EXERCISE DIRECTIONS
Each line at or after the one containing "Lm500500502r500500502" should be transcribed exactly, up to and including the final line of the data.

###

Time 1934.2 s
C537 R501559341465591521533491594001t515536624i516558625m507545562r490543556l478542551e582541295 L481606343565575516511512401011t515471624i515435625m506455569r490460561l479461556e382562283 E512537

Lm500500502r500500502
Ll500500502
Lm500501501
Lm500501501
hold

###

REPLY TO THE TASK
Lm500500502r500500502
Ll500500502
Lm500501501
Lm500501501
hold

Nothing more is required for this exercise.